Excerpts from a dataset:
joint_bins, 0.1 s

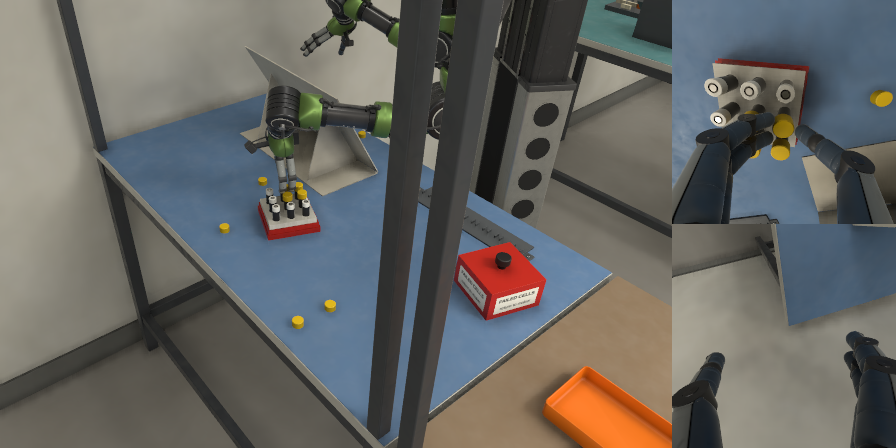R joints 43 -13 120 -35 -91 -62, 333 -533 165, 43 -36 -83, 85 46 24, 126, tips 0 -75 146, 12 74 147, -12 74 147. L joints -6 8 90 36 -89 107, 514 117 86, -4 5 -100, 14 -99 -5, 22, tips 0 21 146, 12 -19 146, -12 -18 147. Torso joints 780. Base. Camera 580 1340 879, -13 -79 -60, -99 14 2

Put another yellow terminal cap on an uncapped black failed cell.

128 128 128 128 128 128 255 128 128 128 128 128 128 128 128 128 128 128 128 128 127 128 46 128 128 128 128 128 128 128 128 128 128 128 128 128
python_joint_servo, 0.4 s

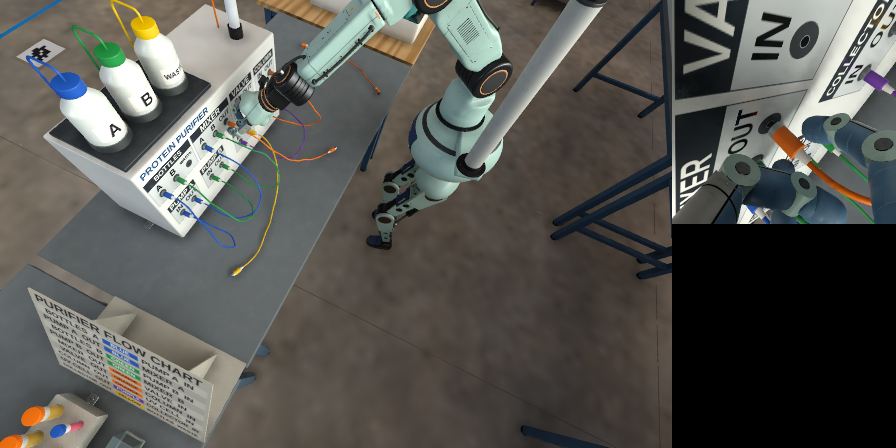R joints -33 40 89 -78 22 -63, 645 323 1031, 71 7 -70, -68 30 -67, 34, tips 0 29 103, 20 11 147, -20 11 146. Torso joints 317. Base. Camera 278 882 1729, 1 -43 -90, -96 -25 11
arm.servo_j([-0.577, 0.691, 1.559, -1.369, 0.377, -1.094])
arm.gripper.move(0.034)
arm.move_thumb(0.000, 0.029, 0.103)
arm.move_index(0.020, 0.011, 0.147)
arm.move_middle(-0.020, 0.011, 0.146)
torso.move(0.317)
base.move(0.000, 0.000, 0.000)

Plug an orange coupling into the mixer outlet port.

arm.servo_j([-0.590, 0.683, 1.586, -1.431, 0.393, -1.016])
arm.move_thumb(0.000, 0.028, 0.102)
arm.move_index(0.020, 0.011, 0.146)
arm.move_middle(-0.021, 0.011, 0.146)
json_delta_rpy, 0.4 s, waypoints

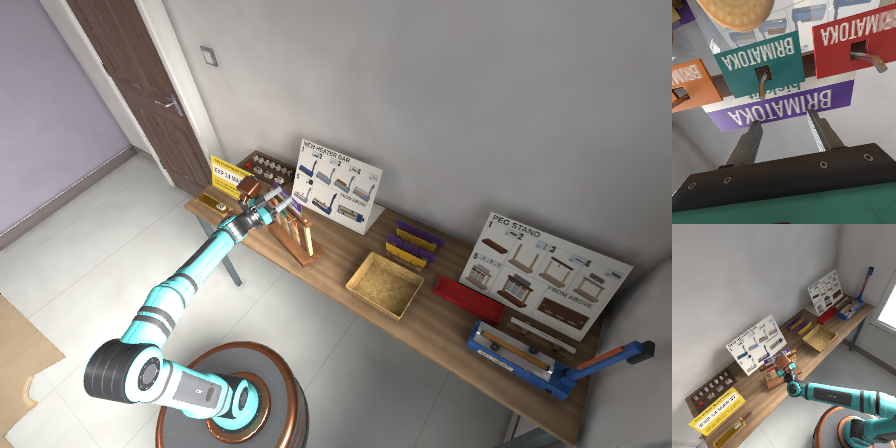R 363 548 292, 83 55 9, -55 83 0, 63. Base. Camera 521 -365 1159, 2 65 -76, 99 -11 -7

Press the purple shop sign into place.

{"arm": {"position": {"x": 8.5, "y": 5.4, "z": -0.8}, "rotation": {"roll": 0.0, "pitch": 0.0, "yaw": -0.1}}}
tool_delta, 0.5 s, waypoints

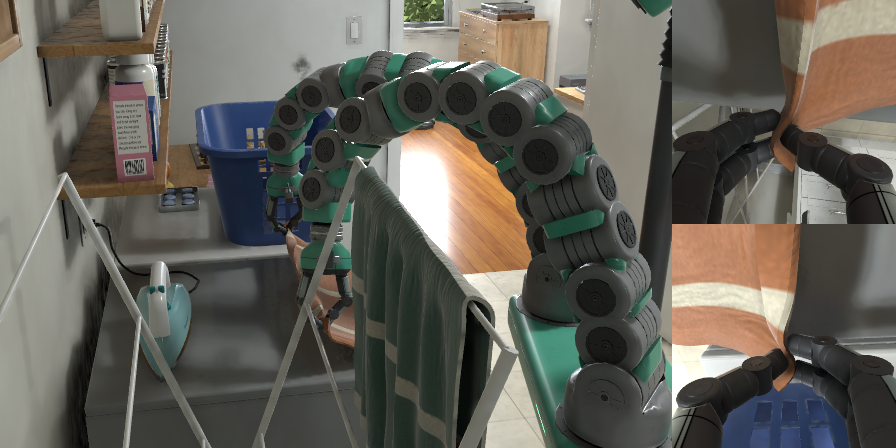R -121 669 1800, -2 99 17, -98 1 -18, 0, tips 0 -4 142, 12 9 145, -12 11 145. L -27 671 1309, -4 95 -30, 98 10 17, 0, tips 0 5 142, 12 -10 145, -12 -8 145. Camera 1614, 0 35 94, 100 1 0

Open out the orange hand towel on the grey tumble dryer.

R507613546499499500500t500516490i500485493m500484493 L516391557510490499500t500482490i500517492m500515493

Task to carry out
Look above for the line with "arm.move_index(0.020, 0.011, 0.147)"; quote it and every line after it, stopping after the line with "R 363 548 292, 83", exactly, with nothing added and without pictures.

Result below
arm.move_index(0.020, 0.011, 0.147)
arm.move_middle(-0.020, 0.011, 0.146)
torso.move(0.317)
base.move(0.000, 0.000, 0.000)

Plug an orange coupling into the mixer outlet port.

arm.servo_j([-0.590, 0.683, 1.586, -1.431, 0.393, -1.016])
arm.move_thumb(0.000, 0.028, 0.102)
arm.move_index(0.020, 0.011, 0.146)
arm.move_middle(-0.021, 0.011, 0.146)
json_delta_rpy, 0.4 s, waypoints

R 363 548 292, 83 55 9, -55 83 0, 63. Base. Camera 521 -365 1159, 2 65 -76, 99 -11 -7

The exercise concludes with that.